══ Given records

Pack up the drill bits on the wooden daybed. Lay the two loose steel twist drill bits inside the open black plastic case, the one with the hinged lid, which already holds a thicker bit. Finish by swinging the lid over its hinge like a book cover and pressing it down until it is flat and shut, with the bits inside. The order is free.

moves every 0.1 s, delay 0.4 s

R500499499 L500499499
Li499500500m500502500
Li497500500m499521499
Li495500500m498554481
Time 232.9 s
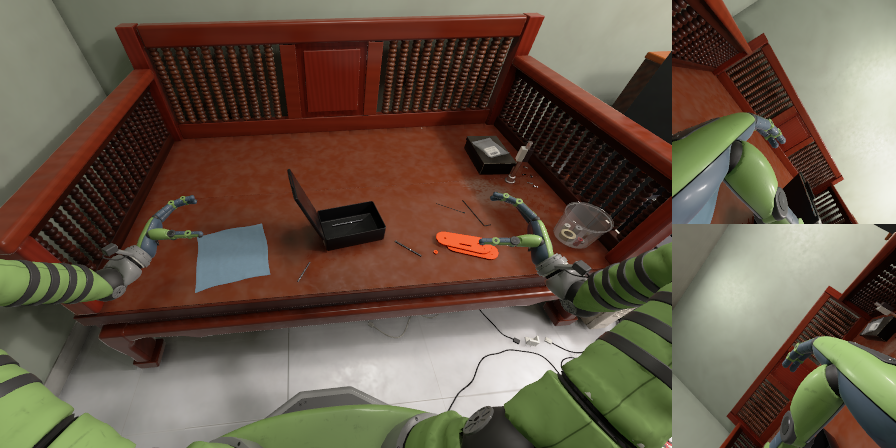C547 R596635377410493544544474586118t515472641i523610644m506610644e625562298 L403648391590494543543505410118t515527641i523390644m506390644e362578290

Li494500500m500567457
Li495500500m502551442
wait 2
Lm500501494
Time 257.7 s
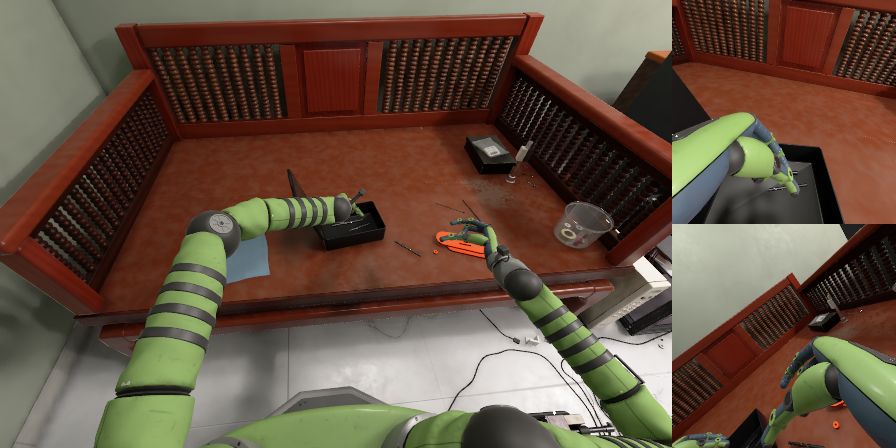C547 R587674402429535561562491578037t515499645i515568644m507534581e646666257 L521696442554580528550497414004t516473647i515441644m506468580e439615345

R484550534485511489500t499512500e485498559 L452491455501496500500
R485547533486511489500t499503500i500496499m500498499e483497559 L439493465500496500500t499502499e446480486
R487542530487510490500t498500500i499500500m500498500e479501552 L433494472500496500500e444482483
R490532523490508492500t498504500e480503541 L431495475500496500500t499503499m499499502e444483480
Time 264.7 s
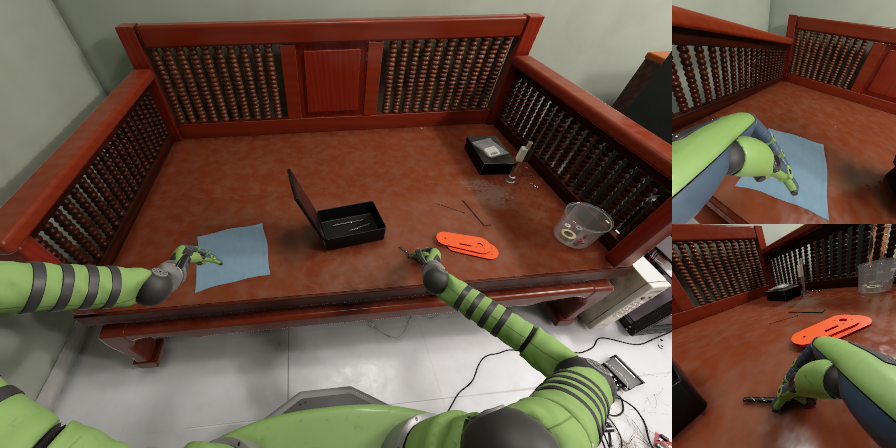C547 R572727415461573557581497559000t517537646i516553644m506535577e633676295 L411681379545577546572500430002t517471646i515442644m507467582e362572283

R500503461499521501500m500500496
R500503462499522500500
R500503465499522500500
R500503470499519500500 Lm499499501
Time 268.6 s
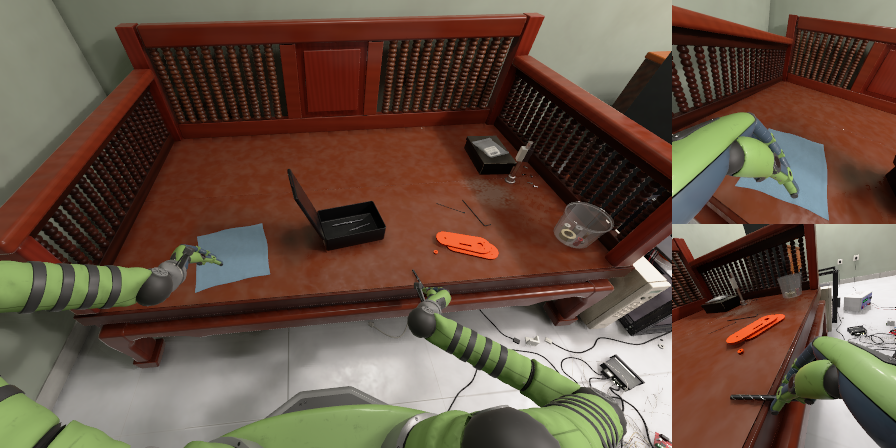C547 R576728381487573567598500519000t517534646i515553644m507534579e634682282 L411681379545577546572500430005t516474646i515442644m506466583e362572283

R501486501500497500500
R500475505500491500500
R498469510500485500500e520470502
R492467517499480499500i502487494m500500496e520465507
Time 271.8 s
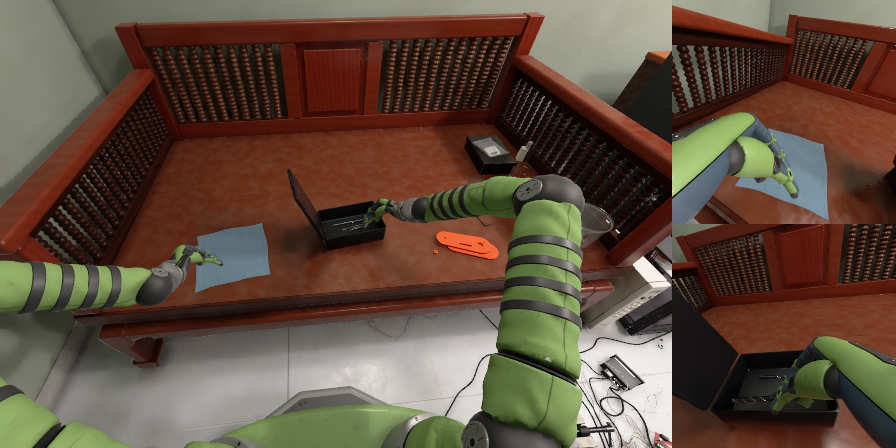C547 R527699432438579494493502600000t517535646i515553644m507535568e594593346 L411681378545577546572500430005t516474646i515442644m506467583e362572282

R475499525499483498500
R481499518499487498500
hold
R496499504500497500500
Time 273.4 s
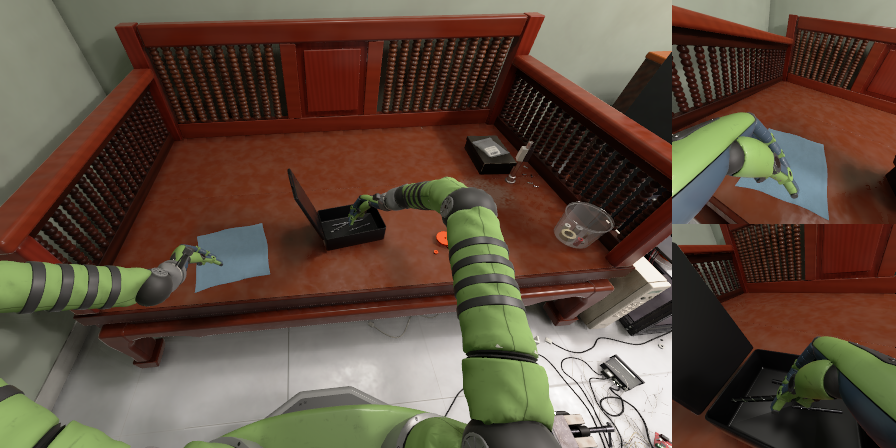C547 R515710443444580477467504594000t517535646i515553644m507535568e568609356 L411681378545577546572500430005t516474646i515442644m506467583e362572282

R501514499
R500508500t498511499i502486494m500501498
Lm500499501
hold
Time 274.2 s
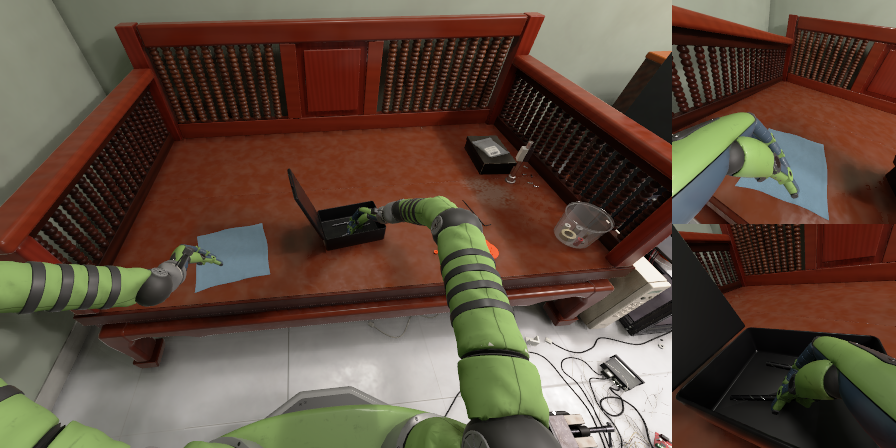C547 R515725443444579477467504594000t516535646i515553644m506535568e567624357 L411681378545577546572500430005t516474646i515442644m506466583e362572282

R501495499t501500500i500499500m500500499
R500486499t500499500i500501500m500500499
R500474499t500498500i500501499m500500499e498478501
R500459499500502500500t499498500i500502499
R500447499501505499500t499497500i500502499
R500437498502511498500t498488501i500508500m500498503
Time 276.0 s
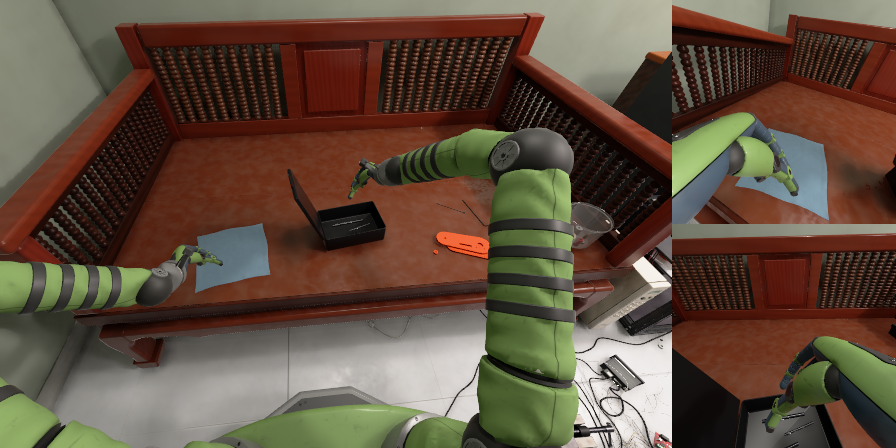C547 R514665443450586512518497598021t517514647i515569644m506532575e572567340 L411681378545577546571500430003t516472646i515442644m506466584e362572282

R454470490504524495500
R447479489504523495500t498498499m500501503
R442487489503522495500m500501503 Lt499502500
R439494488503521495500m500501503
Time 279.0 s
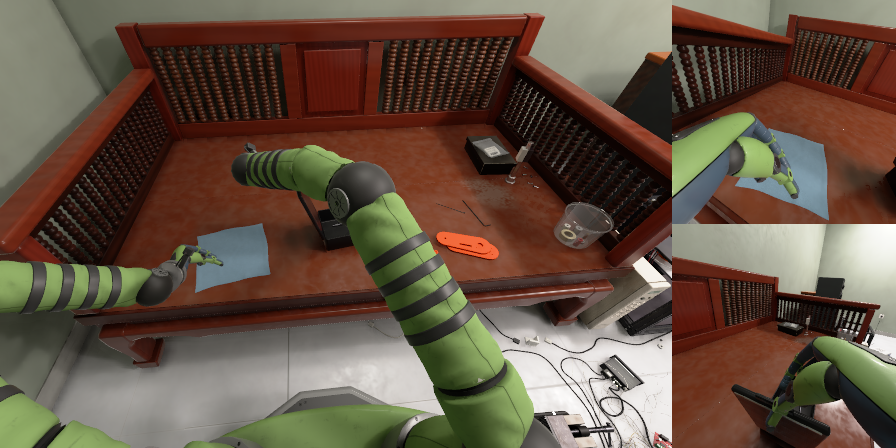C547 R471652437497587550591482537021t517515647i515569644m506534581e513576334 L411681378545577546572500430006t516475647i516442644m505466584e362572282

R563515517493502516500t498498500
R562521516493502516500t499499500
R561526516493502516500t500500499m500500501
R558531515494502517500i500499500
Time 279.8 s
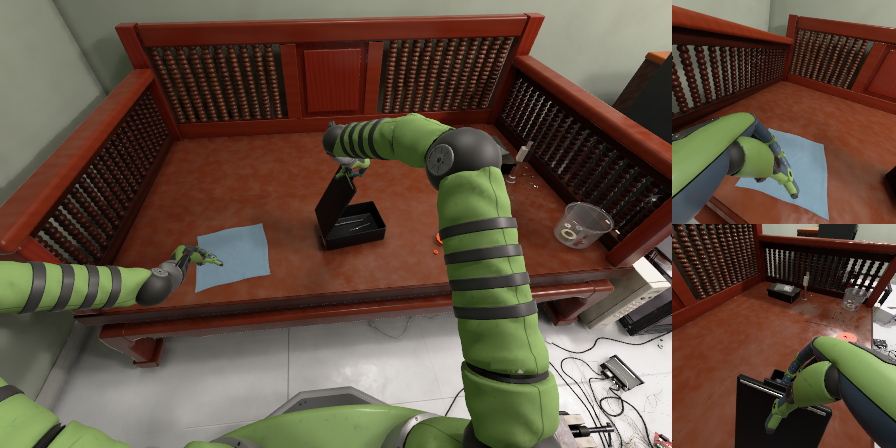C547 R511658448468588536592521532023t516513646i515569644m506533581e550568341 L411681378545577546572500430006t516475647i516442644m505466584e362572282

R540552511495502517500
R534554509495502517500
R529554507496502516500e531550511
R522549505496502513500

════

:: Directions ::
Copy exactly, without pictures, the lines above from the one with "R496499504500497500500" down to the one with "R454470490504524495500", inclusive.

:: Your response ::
R496499504500497500500
Time 273.4 s
C547 R515710443444580477467504594000t517535646i515553644m507535568e568609356 L411681378545577546572500430005t516474646i515442644m506467583e362572282

R501514499
R500508500t498511499i502486494m500501498
Lm500499501
hold
Time 274.2 s
C547 R515725443444579477467504594000t516535646i515553644m506535568e567624357 L411681378545577546572500430005t516474646i515442644m506466583e362572282

R501495499t501500500i500499500m500500499
R500486499t500499500i500501500m500500499
R500474499t500498500i500501499m500500499e498478501
R500459499500502500500t499498500i500502499
R500447499501505499500t499497500i500502499
R500437498502511498500t498488501i500508500m500498503
Time 276.0 s
C547 R514665443450586512518497598021t517514647i515569644m506532575e572567340 L411681378545577546571500430003t516472646i515442644m506466584e362572282

R454470490504524495500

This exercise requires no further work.